YB WEB DESK. Dated: 7/22/2017 12:40:08 PM


‘Ramanuja gave a
philosophic basis to the teachings of Vaishnavism. He wrote a commentary on the Brahma sutras, refuted Shari Kara and offered his own interpretation based on the theistic ideas. His commentaries on Brahma sutras are popularly known as Sri Bhasya.’
By: Major Kulbir Singh
According to Prof. K. A. Nilikanta Sastri, Ramanuja “refuted Mayavada of Sankara, demonstrated that the Upanishads did not teach a strict monism, and built up the philosophy of Visishtadvaita which reconciled devotion to a personal God, with the philosophy of the Vedanta by affirming that the soul, though of the same substance as God and emitted from him rather than created, can obtain bliss not in absorption but in existence near him.”
Ramanuja believed Brahma as Supreme and individual souls as modes or attributes of Brahma. God is attainable by soul through Bhakti. He believed in Sapuna Ishwara or god endowed with many auspicious qualities and virtues. According to him Brahma has two attributes—purusha and prakriti. Brahma is container while, purusha and prakriti are the contained.
The kernel of Ramanuja’s teachings has been summed by Prof. R C. Zaehner thus “to realize the nature of one’s immortal soul as being conditioned by time and space and to see all things in the soul and the soul in all things, is inherent in all men naturally, and it is a godlike state. But this is not to know God, to know God is to love him, and without a passionate and all coming love there can be neither communion nor union with the beloved. Any mystical state which is one of the undifferentiated oneness is the experience that one individual soul enjoys of its own individual self, it has nothing to do with God.

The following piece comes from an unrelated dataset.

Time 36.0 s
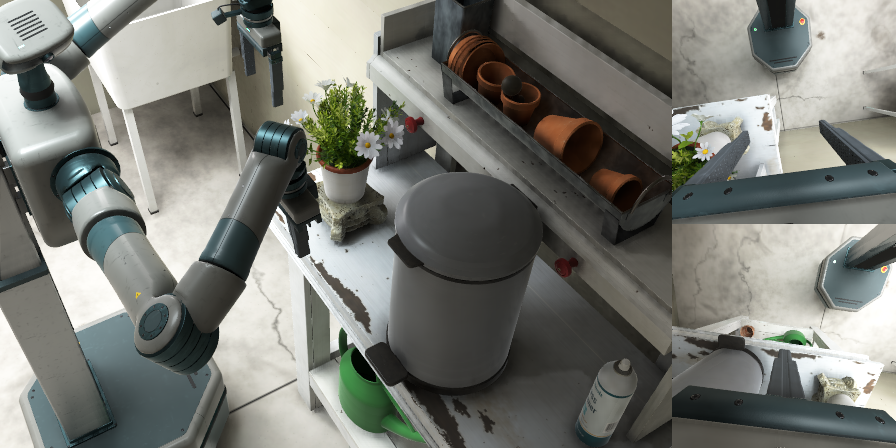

Thus, in any form of mystical experience from which love is absent there can be no question of God. He is absent too. To interpret the experience as being identical with the One or All is absurd; beguiled by the beauty and apparent infinity of its own deep nature, the liberated soul so Ramanuja holds mistakes the mustard seed for Mount Mera the drop for the sea.”

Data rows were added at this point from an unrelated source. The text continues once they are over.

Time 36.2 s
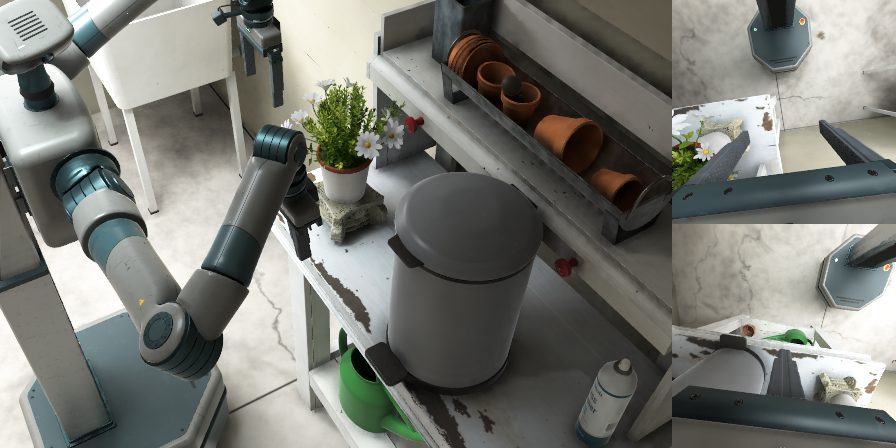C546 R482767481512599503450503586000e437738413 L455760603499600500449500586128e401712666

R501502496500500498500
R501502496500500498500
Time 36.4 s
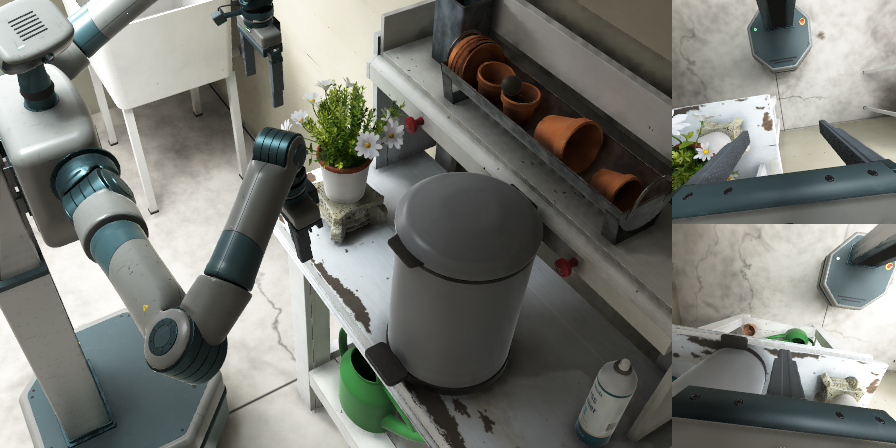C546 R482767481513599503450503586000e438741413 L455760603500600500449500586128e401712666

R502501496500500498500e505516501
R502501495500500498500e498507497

In simple words Ramanuja laid emphasis on Bhakti as the principle means of attaining the supreme realty (God) or final bliss. He held that even the Sudras and outcastes could also attain salvation by completely surrendering to the will of the guru.

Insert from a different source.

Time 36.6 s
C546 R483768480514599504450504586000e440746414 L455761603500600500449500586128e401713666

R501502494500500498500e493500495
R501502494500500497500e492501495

No doubt the Sudras and other out-castes were permitted to visit the temples only on certain fixed days in a year, but it marked the begin­ning of the movement for their upliftment.
Ramanuja was a Hindu theologian, philosopher, and one of the most important exponents of the Sri Vaishnavism tradition within Hinduism. He was born in a Tamil Brāhmin family in the village of Sriperumbudur, Tamil Nadu. His philosophical foundations for devotionalism were influential to the Bhakti movement. Ramnja’s guru was Yādava Prakāśa, a scholar who was a part of the more ancient Advaita Vedānta monastic tradition. Sri Vaishnava tradition holds that Rāmānuja disagreed with his guru and the non-dualistic Advaita Vedānta, and instead followed in the footsteps of Indian Alvars tradition, the scholars Nāthamuni and Yamunacharya. Ramanuja is famous as the chief proponent of Vishishtadvaita subschool of Vedānta, and his disciples were likely authors of texts such as the Shatyayaniya Upanishad. Ramanuja himself wrote influential texts, such as bhāsya on the Brahma Sutras and the Bhagavad Gita, all in Sanskrit.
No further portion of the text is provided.